Hi All, it’s been a bit quiet around here. But I just wanted to report some problems and their solutions I had encountered using Rhino on Linux with Wine.
Somewhere along the way running Wine in the i3 windower on the X11 compositor in Linux, the ability to right-click on components in the Grasshopper canvas stopped working. Even hovering over a component wouldn’t bring up the information pop-up.
You may remember from prior posts that I also had an issue with the viewports not regenerating properly at the end of a command. This I could live with, as I found little workarounds. But the right click issue made Grasshopper basically impossible to use, and that’s where I do most of my work in Rhino.
This started happening over the summer. So before fixing it I had to get a big deadline out of the way. (I just submitted my Dossier for Promotion to Associate Professor with Tenure a couple weeks ago! So that’s off for peer review then six months of institutional tennis before I get word. Wish me luck, and back to the show…)
Once that was out of the way I made the switch to windower Sway, which runs on the more modern Wayland compositor. That immediately fixed the Grasshopper issues. But the viewport regeneration issue remained. So while getting something else up and running on Sway / Wayland I also had installed XWayland, which allows X11 programs to run inside Wayland.
And wouldn’t you know, now my Rhino is 100% fine.
So I can report - using Wine and Rhino 7, as long as you have Wayland and XWayland, everything should hopefully run smoothly. My experience says X11 has significant issues which impact the usability of Rhino / Wine, and while Wayland alone fixes some of those issues with regards to Grasshopper - for full functionality get Rhino, Wine, Wayland, and XWayland.
Wayland and proprietary NVidia drivers don’t like each other, but there are tutorials on how to still enable Wayland to run with an “unsupported” GPU.

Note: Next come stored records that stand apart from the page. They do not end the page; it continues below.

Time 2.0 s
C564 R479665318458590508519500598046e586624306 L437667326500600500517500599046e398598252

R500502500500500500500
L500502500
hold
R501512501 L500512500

This whole thing is EVEN more important now - I was helping a student on their laptop, and some brands now ship with a whole Co-Pilot KEY in between the right-hand modifiers, placed where there’s an odds-on chance you’ll accidentally hit it regularly. Not to mention you have to change registry values to disable it. The OS manufacturers’ Dark Patterns are invading hardware space, so every day I am more convinced that what we’re doing is important.

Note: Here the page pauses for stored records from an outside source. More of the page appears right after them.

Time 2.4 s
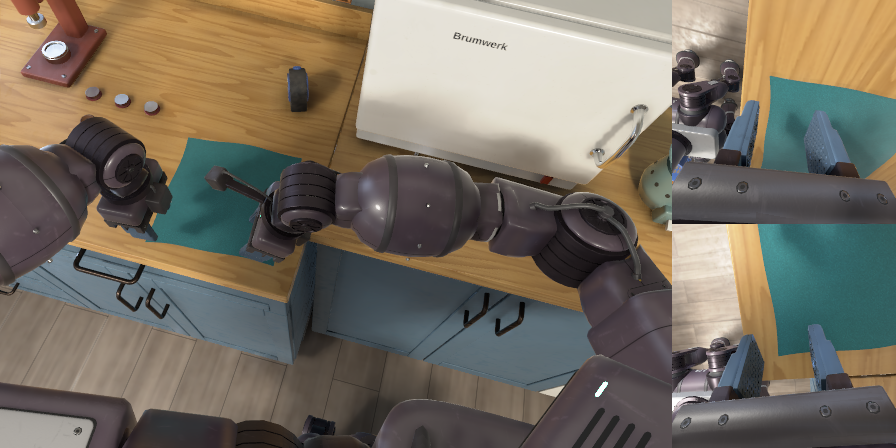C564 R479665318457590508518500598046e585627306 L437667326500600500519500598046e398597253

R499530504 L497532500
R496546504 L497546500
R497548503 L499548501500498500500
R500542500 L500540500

So - I hope my testimony here helps, and happy Linuxing everyone!
[EDITED TO ADD] And just now I went to my University-provided Microsoft 365 app online and the landing page has been changed to a Copilot chat window. I have no problem with “AI” - I use LLM’s daily to write shell scripts and ffmpeg commands. Heck I couldn’t have gotten Sway configured properly without it. So I’m certainly not a luddite. But boy are the tech giants REALLY trying to jam this stuff down our throats. We need independence and freedom from this every day more than the last with how pushy the mainline OS people have gotten, and this is yet more anecdotal proof.